Modern commercial aviation is extremely safe, with only one life lost per 10 million flights. Patients in hospitals do not fare as well: for every 100 to 300 hospital admissions, there is one death caused inadvertently by a health care professional or medical procedure. Aviation’s safety record is not the result of good luck or chance, but is rather the outcome of numerous safety measures in place to protect passengers and crew alike. Many safety concepts adapted from aviation have been successfully implemented in health care at low cost. For example, the World Health Organization Surgical Safety Checklist reduced deaths and surgical complications by more than one-third in some settings. This Commonwealth Fund–supported study, published in Milbank Quarterly, identifies 15 safety practices that are routinely used in aviation but mostly not in health care, and examines their applicability to health care, potential resistance from physicians, and cost benefits.

Key Findings

  • During safety-critical phases of a flight—whether taxiing on the ground or flying at low altitude—pilots and crew must refrain from all nonessential activities, like reading newspapers or engaging in casual conversation.
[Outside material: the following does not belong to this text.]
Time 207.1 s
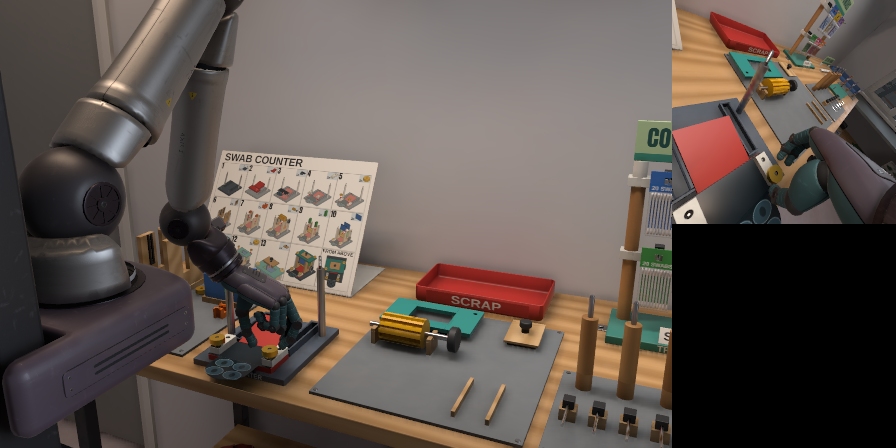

This requirement is known as the "sterile cockpit rule," and its violation has been implicated in many aviation disasters. In health care, such a rule would identify critical junctures—during operations or transitions, for instance—and prohibit distracting activities. Some hospitals, for example, require nurses who are administering medications to wear brightly colored vests, as a signal that they should not be interrupted.
  • Up until the 1970s, junior pilots addressed their seniors as "captain," "sir," or "ma'am." But in modern cockpits, a first-name-only rule is employed. Using first names can help flatten the social hierarchy and foster a culture where colleagues feel more comfortable questioning each other, regardless of rank. The same could also be true in health care, if the practice empowered any member of the care team to question a senior member about perceived hazards. 
  • In the United States, NASA operates a safety reporting system that offers the incentives of anonymity and immunity to pilots who report an unsafe situation within 10 days. Known as "incentivized no-fault reporting," the practice is already used by some health care systems, like the Veterans Administration. Wider use of the rule within health care reporting, the authors say, could help change the current prevailing culture, in which filing an adverse incident report can be regarded as an act of disloyalty or used as a pretext to punish staff members.
  • The authors identified three main types of aviation safety measures: 1) those intended to downplay the role of heroic individuals and instead emphasize the importance of teams and organizations; 2) those that seek to increase and apply group knowledge of safety information and values; and 3) those that promote safety by design.

Addressing the Problem

Many aviation-based safety measures could usefully be adopted and disseminated more widely throughout health care. However, some may meet resistance from physicians. For instance, enforcing a standardized process may be perceived by doctors as a restriction on their ability to innovate. And measures that expand the circle of people who share professional knowledge may be viewed as undermining to a physician’s status. But over time, this expected resistance is likely to give way to a larger cultural shift, the authors say. In the article, the authors also present an economic framework for examining cost-effectiveness, taking into account compliance and administration costs as well as behavioral changes.

The Bottom Line

Many aviation safety initiatives not regularly used in health care could have a positive impact on patient safety and outcomes.

Publication Details



Geraint H. Lewis et al., “Counterheroism, Common Knowledge, and Ergonomics: Concepts from Aviation That Could Improve Patient Safety,” Milbank Quarterly 89, no. 1 (Mar. 2011): 4–38.